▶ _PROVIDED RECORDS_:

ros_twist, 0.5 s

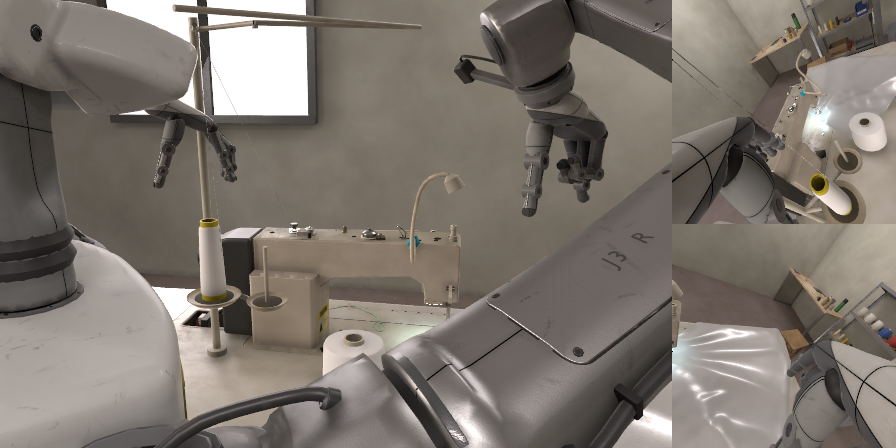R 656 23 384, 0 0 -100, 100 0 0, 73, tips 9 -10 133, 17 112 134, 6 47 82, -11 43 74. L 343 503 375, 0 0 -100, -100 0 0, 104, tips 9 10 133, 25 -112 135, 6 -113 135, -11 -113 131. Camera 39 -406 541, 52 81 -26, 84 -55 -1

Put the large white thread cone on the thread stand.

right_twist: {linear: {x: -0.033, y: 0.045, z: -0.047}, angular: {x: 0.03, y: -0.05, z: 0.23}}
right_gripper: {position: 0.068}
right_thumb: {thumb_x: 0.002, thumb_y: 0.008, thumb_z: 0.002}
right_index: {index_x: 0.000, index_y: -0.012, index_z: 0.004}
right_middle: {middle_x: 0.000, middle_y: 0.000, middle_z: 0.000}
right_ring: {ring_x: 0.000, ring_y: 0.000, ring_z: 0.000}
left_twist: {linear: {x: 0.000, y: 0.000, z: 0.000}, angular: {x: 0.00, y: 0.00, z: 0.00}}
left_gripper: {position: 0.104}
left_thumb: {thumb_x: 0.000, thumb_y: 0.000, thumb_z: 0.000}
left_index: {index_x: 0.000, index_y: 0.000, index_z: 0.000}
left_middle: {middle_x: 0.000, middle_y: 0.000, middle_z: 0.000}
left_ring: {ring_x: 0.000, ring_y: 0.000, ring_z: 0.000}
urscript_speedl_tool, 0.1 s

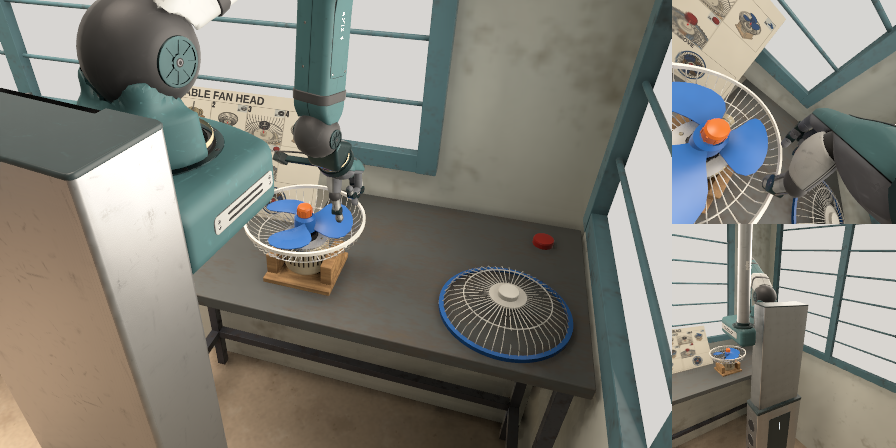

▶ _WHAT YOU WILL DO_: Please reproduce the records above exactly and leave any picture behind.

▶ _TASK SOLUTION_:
ros_twist, 0.5 s

R 656 23 384, 0 0 -100, 100 0 0, 73, tips 9 -10 133, 17 112 134, 6 47 82, -11 43 74. L 343 503 375, 0 0 -100, -100 0 0, 104, tips 9 10 133, 25 -112 135, 6 -113 135, -11 -113 131. Camera 39 -406 541, 52 81 -26, 84 -55 -1

Put the large white thread cone on the thread stand.

right_twist: {linear: {x: -0.033, y: 0.045, z: -0.047}, angular: {x: 0.03, y: -0.05, z: 0.23}}
right_gripper: {position: 0.068}
right_thumb: {thumb_x: 0.002, thumb_y: 0.008, thumb_z: 0.002}
right_index: {index_x: 0.000, index_y: -0.012, index_z: 0.004}
right_middle: {middle_x: 0.000, middle_y: 0.000, middle_z: 0.000}
right_ring: {ring_x: 0.000, ring_y: 0.000, ring_z: 0.000}
left_twist: {linear: {x: 0.000, y: 0.000, z: 0.000}, angular: {x: 0.00, y: 0.00, z: 0.00}}
left_gripper: {position: 0.104}
left_thumb: {thumb_x: 0.000, thumb_y: 0.000, thumb_z: 0.000}
left_index: {index_x: 0.000, index_y: 0.000, index_z: 0.000}
left_middle: {middle_x: 0.000, middle_y: 0.000, middle_z: 0.000}
left_ring: {ring_x: 0.000, ring_y: 0.000, ring_z: 0.000}
urscript_speedl_tool, 0.1 s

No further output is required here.